MH3 vs MH2 by Mirsee Robotics: Review

MH3 measures 170 x 50 x 40 cm and weighs 75 kg, providing a lighter and more compact frame than MH2's 175 x 50 x 40 cm and 110 kg. The reduced weight of MH3 may facilitate easier deployment in space-constrained areas. Both share similar width and depth at 50 x 40 cm, supporting consistent workspace integration. MH2's added height and mass suggest robustness for heavier industrial loads.

MH3 achieves 3.5 km/h maximum walking speed with indoor SLAM, visual SLAM, and LiDAR mapping for enhanced environmental mapping. MH2 reaches 3.6 km/h using visual SLAM and indoor SLAM exclusively. The LiDAR capability in MH3 enables more accurate 3D mapping in complex indoor settings. Both models support reliable low-speed locomotion suitable for assembly tasks.

MH3 incorporates RGB cameras, stereo cameras, LiDAR, ultrasonic sensors, IMU, gyroscope, force sensors in arms, and temperature sensors. MH2 includes RGB cameras, stereo cameras, IMU, gyroscope, force sensors in hands and arms, ultrasonic sensors, and temperature sensors but lacks LiDAR. The additional LiDAR on MH3 improves depth perception and obstacle avoidance. Force sensors differ slightly in placement, with MH3 specifying arms and MH2 hands and arms.

MH3 supports autonomous task programming and learned behaviors beyond teleoperation. MH2 is restricted to remote teleoperation only. This expanded control in MH3 allows for independent operation in structured environments. Both utilize ROS2-based OS with C++ and Python APIs for development.

Both MH3 and MH2 offer 4 years usable battery life. No differences appear in specified power specifications. This longevity supports extended deployments without frequent recharging. Battery performance aligns with demands of continuous industrial use.

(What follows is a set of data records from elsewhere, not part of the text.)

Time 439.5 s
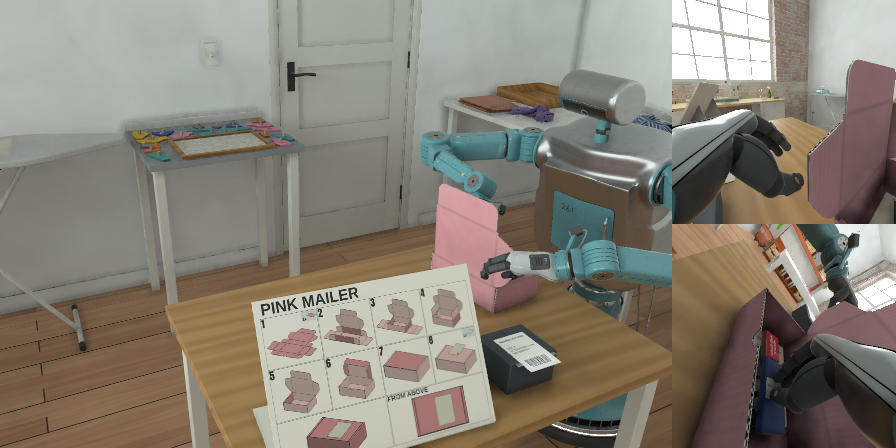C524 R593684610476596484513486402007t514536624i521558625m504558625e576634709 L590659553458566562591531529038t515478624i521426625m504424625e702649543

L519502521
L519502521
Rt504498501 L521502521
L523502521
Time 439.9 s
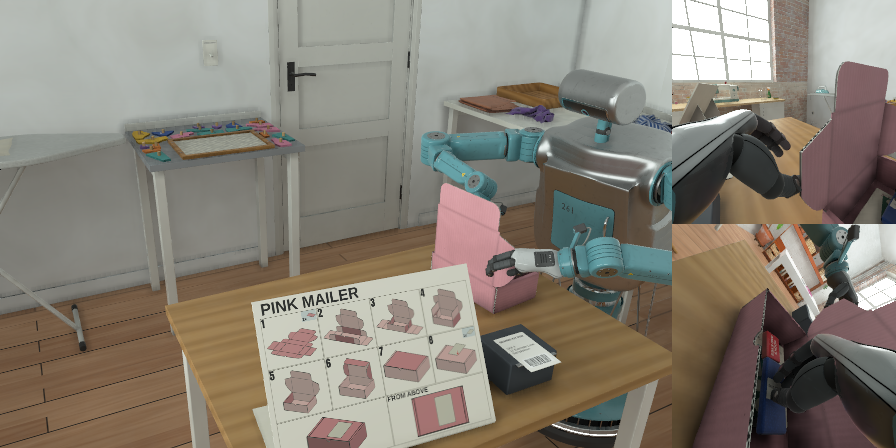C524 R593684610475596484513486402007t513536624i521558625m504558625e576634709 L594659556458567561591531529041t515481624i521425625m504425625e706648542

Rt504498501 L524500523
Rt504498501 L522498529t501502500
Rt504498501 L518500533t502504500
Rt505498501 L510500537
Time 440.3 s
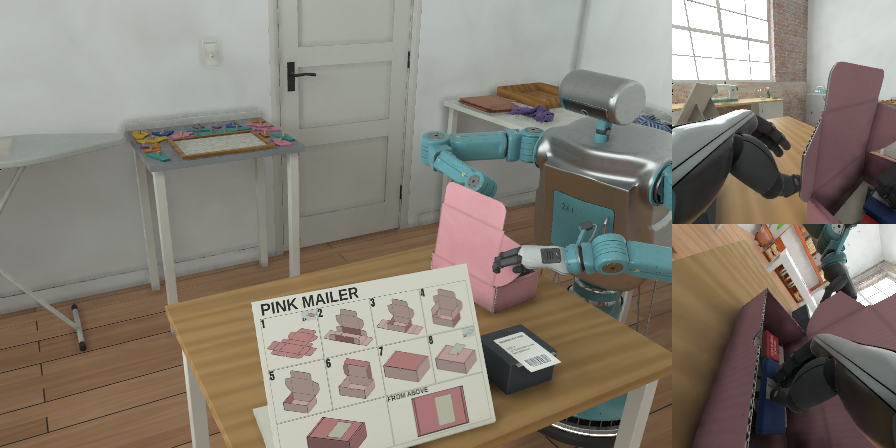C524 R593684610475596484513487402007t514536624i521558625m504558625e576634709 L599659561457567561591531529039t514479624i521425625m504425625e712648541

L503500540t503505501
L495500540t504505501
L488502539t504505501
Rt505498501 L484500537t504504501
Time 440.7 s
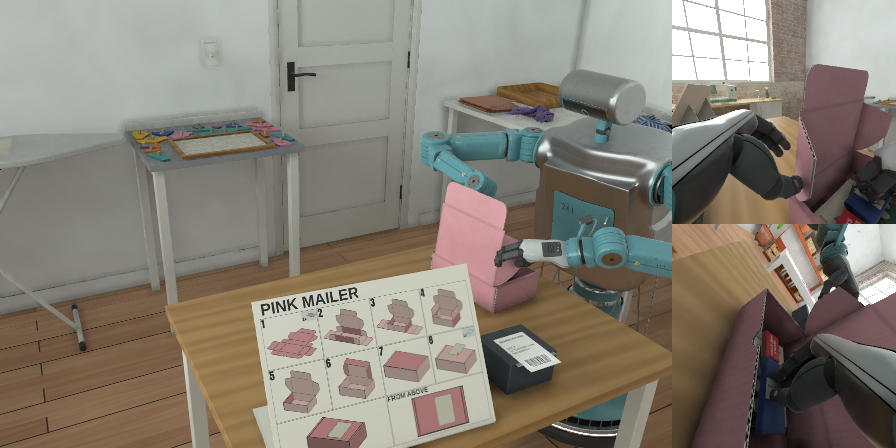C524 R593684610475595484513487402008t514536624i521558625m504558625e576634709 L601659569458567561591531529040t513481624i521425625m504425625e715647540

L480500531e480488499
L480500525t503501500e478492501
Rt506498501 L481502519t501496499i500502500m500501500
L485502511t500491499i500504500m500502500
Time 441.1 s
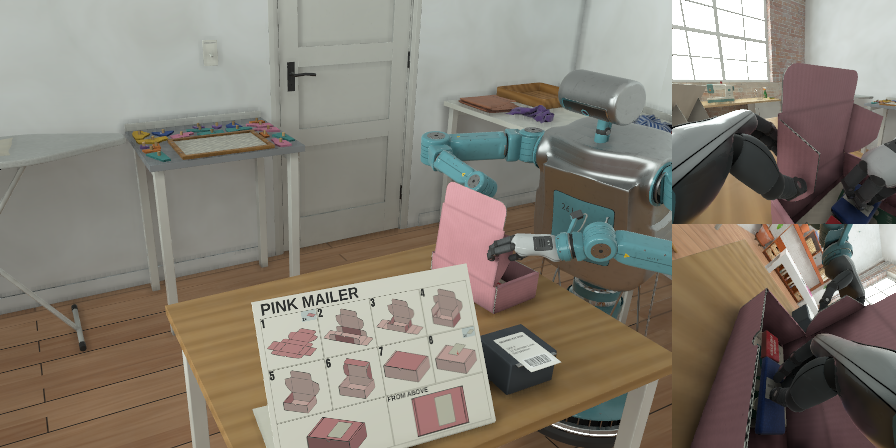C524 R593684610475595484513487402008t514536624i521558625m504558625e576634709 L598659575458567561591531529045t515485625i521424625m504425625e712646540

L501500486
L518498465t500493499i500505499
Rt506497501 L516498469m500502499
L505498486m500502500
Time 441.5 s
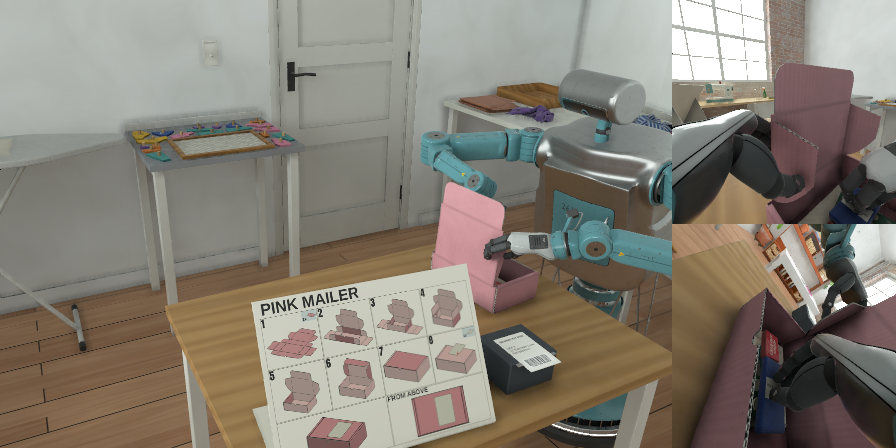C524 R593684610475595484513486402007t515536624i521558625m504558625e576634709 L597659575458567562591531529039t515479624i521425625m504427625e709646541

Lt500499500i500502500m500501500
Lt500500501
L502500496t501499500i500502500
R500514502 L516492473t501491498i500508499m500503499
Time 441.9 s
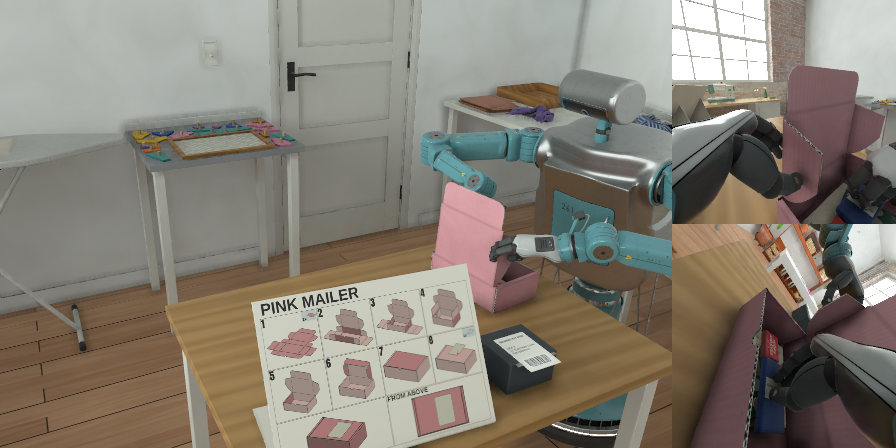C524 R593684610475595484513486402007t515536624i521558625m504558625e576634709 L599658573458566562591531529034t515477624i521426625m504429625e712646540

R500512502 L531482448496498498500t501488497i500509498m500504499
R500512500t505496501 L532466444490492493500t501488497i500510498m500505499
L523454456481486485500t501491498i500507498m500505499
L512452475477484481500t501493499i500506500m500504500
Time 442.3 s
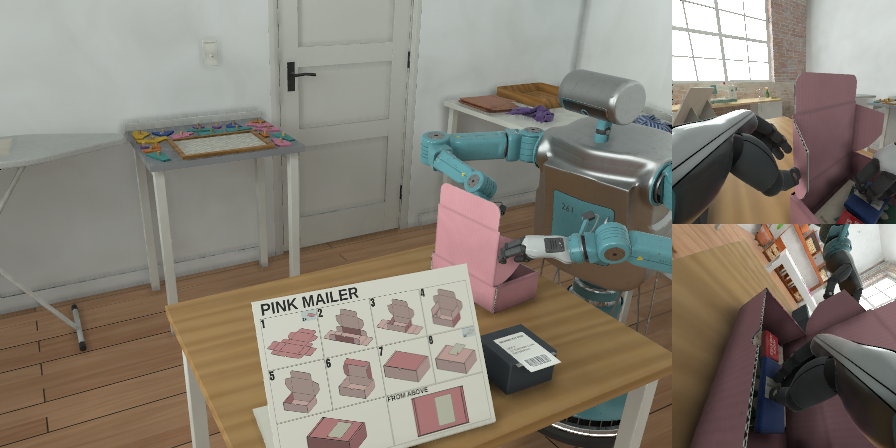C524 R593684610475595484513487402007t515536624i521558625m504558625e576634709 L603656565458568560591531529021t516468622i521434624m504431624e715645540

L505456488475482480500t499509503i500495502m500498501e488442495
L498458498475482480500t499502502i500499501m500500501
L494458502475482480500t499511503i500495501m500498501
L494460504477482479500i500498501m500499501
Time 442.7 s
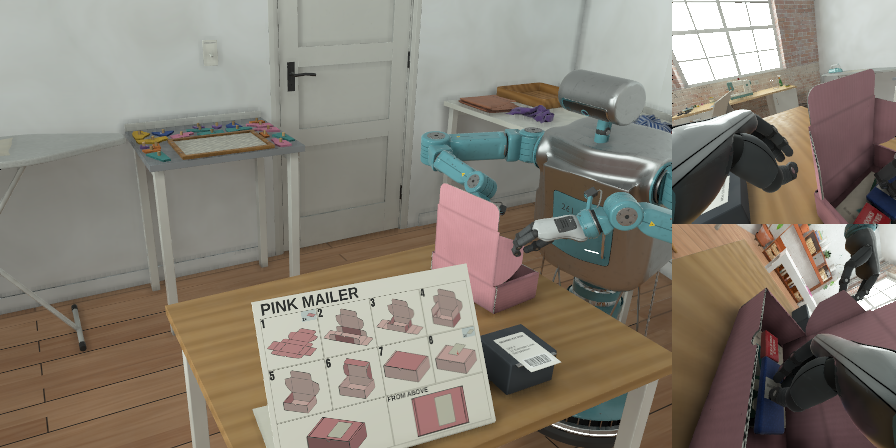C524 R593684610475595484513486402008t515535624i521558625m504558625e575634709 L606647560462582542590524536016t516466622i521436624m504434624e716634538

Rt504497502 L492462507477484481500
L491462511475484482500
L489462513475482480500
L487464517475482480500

MH3 suits skilled labor augmentation in manufacturing assembly, remote operation in hazardous sites, precision tool handling, and dexterity-focused service tasks. MH2 applies to industrial assembly, remote inspection, hazardous material handling, and service robotics. MH3's advanced control enables more autonomous precision work. MH2 focuses on teleoperated inspection and handling.

Both robots run ROS2-based OS with C++ and Python APIs. MH3 adds proprietary teleoperation software supporting VR and haptic feedback. MH2 lacks this specialized software layer. The shared core enables cross-compatible development.

MH3 and MH2 both include force limiting, collision detection, emergency stop, and collaborative mode. MH3 specifies safe proximity sensors additionally. These features ensure human-robot interaction safety. Common elements support industrial compliance.